I don’t know of anyone having traced the development of
thought regarding the Christian Trinity directly from these three main sources (Mystery
Cults, Palestinian Judaism, Hellenistic Judaism) through its getting mixed up
with Gentile Hellenistic philosophies such as Neoplatonism to the
afore-mentioned Ecumenical Councils. But
should that ever happen, I would be very interested to see it.
These ideas, while widespread, are not universal among Jews,
then or now, though all consider the Shekhinah or Ruach ha-Kodesh feminine, as was
Sophia by ancient Greeks. So too is Binah,
incidentally. Some Jewish philosophers,
in contrast to the above, equate Memra with Shekhinah.

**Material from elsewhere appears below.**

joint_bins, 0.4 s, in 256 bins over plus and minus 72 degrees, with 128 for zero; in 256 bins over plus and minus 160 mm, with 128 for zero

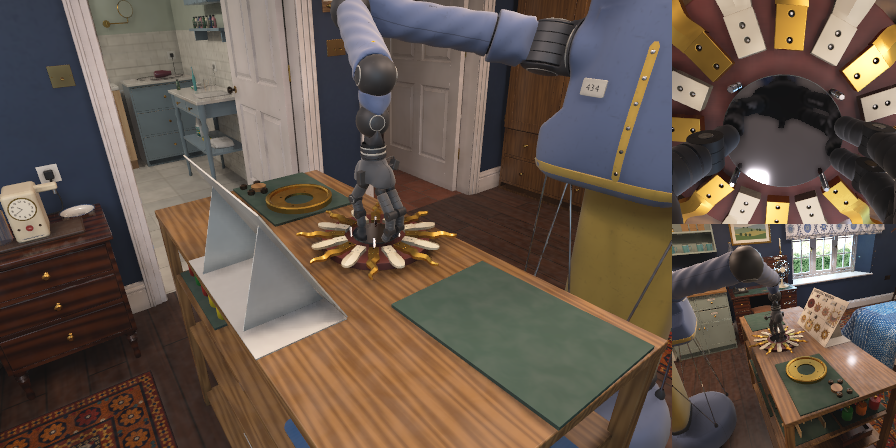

For Moses Maimonides, the preeminent
philosopher and theologian produced by the Sephardic Jewish community in Al-Andalus
and later of Alexandria, Egypt, the Shekinah, Memra, Yekara, and Logos were all
separate and equal emanations of the One God.
Doctrine of the Holy Trinity in the Early Church:
The sole explicit mention of the Holy Trinity in the New
Testament comes in the Great Commission at the end of the Gospel of Matthew
(28:19), in which the apostles are exhorted to baptize them “in the name of the
Father, and of the Son, and of the Holy Spirit”. This is in direct contradiction to Peter’s call
to the crowd in The Acts of the Apostles 2:39 to be “baptized every one of you in the name of Jesus Christ for the
forgiveness of your sins”, as well as every scene in which a new convert is
baptized elsewhere in the New Testament.
This and other factors argue the case that this particular
passage is a later interpolation, a “pious fraud”. Were this passage in the original Matthew, Arians
might have never become such a threat to the Athanasians (or perhaps the
reverse was the case). Incidentally,
both theologians were from the church in Alexandria, a factor that often gets
overlooked in accounts of the whole controversy that led to the First
Ecumenical Council at Nicaea in 325 CE.
Another factor is that no Early Fathers talked about
it. The first to mention anything
related to the Trinity was Justin Martyr, around 110 CE, when he exhorted “obedience
to Christ, and to the Father, and to the Holy Spirit”. The correct three “persons”, but not exactly
a Trinitarian formulation either. In
the later 2nd century, Theophilius of Antioch was the first to use
the word “Trinity”, which he defined as God, his Word, and his Spirit. Tertullian, later declared a heretic, was the
first important apologist for the Doctrine of the Trinity as the Father, the
Son, and the Holy Spirit in an early 3rd century dispute with a
theologian named Praxeas, who advocated the doctrine of monarchianism, which
opposed division of the Godhead into different persons.